1. Use the [Cloud9 Environment](https://github.com/uTensor/cloud9-installer)
## Build Instruction
1. Import the project:
```
$ mbed import https://github.com/uTensor/utensor-mnist-demo
```
### Train the model
**Note**
- The repository contains reference model files. You may choose to skip to the [**Prepare the mbed project**](#prepare-the-mbed-project) section.
- If you prefer traditional Python scripts rather than notebooks, check out `tensorflow-models/deep_mlp.py`. This script contains all the same code as the notebook.
The process of training and validating the model is exactly the same as in traditional machine learning workflows. This example trains a fully connected neural net with two hidden layers to recognize handwritten digits from the MNIST dataset, but you can apply the concepts to an application of your choice.
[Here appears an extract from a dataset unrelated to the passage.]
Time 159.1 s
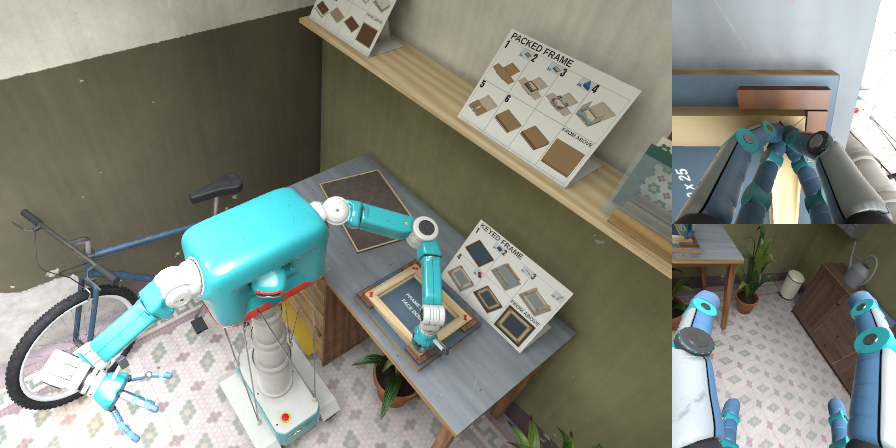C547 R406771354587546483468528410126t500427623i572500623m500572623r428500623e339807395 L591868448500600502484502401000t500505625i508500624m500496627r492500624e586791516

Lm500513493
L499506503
### Jupyter Notebook *(Optional)*
In preparation for code generation, you must freeze the TensorFlow model. Freezing a model stores learned graph parameters in a protobuf file.
1. Train the Tensorflow model
1. Launch IPython `jupyter notebook` 
1. Open the `tensorflow-models/deep_mlp.ipynb`
1. Select `Kernel/Restart & Run All`. This will build a 2 layer NN then train, quantize, and save the model in `tensorflow-models/mnist_model/deep_mlp.pb`.
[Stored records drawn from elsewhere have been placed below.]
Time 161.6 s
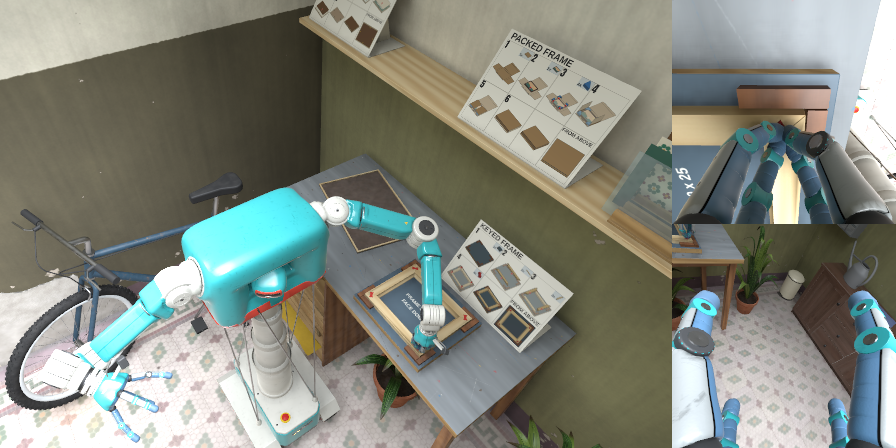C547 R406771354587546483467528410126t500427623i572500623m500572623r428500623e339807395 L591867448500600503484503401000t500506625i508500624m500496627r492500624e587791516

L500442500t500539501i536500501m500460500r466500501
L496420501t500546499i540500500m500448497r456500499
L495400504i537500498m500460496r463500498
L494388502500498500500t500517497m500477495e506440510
1. Go back to project root directory
### Generate embedded C++ code
You can get the output node names from the IPython notebook. This will create a `models` directory. The `models` contains the embedded code interface for making inferences in your applications and relevant C++ source code associated with the *learned* weights and architecture of the neural net. Please refer to the [uTensor-cli](https://github.com/uTensor/utensor_cgen) for installation and usage instructions.
```
# from project root, run:
$ utensor-cli convert tensorflow-models/mnist_model/deep_mlp.pb --output-nodes=y_pred
```
### Prepare the mbed project
This example builds a handwriting recognition application using Mbed and the generated model, but you can apply these concepts to your own projects and platforms. This example uses the **ST-Discovery-F413H** because it has a touch screen and SD card built in, but you could just as easily build the application using plug-in components.
1. Run `mbed deploy`, this fetches the necessary libraries like uTensor
1. Build the mbed project:
```
$ mbed compile -m DISCO_F413ZH -t GCC_ARM
```
1. Finally flash your device by dragging and dropping the binary from `BUILD/DISCO_F413ZH/GCC_ARM/utensor-mnist-demo.bin` to your device.
# Playing with the application
After drawing a number on the screen press the blue button to run inference, uTensor should output its prediction in the middle of the screen. Then press the reset button.
[](https://www.youtube.com/watch?v=FhbCAd0sO1c)
**Note**: The model used in training is very simple and has suboptimal accuracy in practice.